I’d say it’s the quality of their people. They hired people who already came with a lot of knowledge, but they were also very good at picking up new stuff, doing proofs-of-concept and research into new tools and techniques. I felt they were actually getting trained regularly on new technology and ways of doing it. They were detailed from a design perspective. We had high levels of discussion, and they were very engaged. We felt they were very interested in the success of whatever we took on, and they worked very hard.
With them being in Belarus and us being in the US, it was important to look over how many hours they were putting in and making sure they were talking to the client, but it didn’t feel like they were beholden to the schedule. We contracted them for forty hours per week per each resource, but they didn’t limit themselves to exactly forty hours; they did whatever was necessary to get the project done and delivered on time.
Are there any areas they could improve?
I don’t know if this is necessarily just them; it’s probably true for any offshore contracting in general. We started off with two people—one developer and one QA/BA—and, once we added three more resources and they were big enough to become their own team, it became a bit harder to make sure everyone was synced up between our side and theirs.

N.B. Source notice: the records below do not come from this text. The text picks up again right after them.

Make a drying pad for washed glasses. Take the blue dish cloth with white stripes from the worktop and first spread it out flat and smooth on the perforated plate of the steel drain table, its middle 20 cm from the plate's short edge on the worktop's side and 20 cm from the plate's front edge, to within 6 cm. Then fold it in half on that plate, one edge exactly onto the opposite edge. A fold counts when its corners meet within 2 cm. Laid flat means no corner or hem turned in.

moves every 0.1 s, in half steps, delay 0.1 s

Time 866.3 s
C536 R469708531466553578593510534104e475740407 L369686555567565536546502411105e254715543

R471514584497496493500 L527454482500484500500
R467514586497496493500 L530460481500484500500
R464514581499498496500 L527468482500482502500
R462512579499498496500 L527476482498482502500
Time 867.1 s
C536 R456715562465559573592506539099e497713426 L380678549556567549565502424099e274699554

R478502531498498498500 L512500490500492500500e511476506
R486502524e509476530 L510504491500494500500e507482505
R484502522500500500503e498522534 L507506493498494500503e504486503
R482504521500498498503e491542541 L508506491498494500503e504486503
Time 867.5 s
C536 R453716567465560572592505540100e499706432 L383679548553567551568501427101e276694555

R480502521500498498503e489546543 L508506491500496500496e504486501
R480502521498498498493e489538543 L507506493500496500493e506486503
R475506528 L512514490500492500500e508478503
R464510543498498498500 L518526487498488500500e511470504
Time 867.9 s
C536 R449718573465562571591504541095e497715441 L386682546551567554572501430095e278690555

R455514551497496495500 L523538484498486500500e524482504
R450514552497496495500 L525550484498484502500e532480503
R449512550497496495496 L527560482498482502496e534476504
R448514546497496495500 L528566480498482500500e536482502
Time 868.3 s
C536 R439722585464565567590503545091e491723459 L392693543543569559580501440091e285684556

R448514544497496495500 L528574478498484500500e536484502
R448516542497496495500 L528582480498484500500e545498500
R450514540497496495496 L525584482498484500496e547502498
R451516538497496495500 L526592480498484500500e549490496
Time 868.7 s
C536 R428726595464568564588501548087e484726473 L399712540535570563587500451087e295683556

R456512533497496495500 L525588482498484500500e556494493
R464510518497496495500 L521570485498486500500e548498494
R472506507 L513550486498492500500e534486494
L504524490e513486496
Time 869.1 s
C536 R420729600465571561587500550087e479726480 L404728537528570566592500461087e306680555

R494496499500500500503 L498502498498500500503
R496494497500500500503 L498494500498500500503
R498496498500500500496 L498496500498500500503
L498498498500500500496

There was a lot of time overlap as well, and we made sure to accommodate for that, whether it was a call, a live meeting, an email, or a chat. They started work before us, and we weren’t always available to answer their questions and make some decisions.
Instead of being a blockage, they took the initiative wherever possible. However, making sure that all the decisions and information were communicated, to make sure both sides were in sync was challenging to a degree. We could’ve done better at this as well, and we’ve had a lot of discussions around efforts to make it better.
They were the contractors and we the customer, and they had a bit of a setback. It was my fault as well since I’d never worked with contractors before. The more I got them engaged and the more they understood what I was looking for, the more the quality improved, as did the pace.
Do you have any advice for future clients of theirs?
It’s important to have clear and effective communication both ways. We had better outputs from them when we had them engaged from the start as much as possible and made sure they were well-informed, from requirements gathering to business use cases. We expected the same from them for the things they were working on, not just giving them a module to build and getting the result back three weeks later.
We wanted to know what kind of decisions they were making to solve the problem, and we didn’t micromanage them, but rather took a genuine interest in how they solved problems for us. That way, when our on-site team takes over the module or parts of it, we wouldn’t be totally lost in the transition period and have to learn everything from scratch.